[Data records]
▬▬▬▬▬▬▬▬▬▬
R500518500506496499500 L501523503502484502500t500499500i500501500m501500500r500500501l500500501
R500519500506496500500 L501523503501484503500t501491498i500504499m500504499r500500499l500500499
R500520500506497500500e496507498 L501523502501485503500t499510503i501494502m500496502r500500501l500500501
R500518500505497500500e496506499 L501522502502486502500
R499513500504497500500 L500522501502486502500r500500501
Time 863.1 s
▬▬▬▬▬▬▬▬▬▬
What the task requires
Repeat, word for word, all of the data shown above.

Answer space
R500518500506496499500 L501523503502484502500t500499500i500501500m501500500r500500501l500500501
R500519500506496500500 L501523503501484503500t501491498i500504499m500504499r500500499l500500499
R500520500506497500500e496507498 L501523502501485503500t499510503i501494502m500496502r500500501l500500501
R500518500505497500500e496506499 L501522502502486502500
R499513500504497500500 L500522501502486502500r500500501
Time 863.1 s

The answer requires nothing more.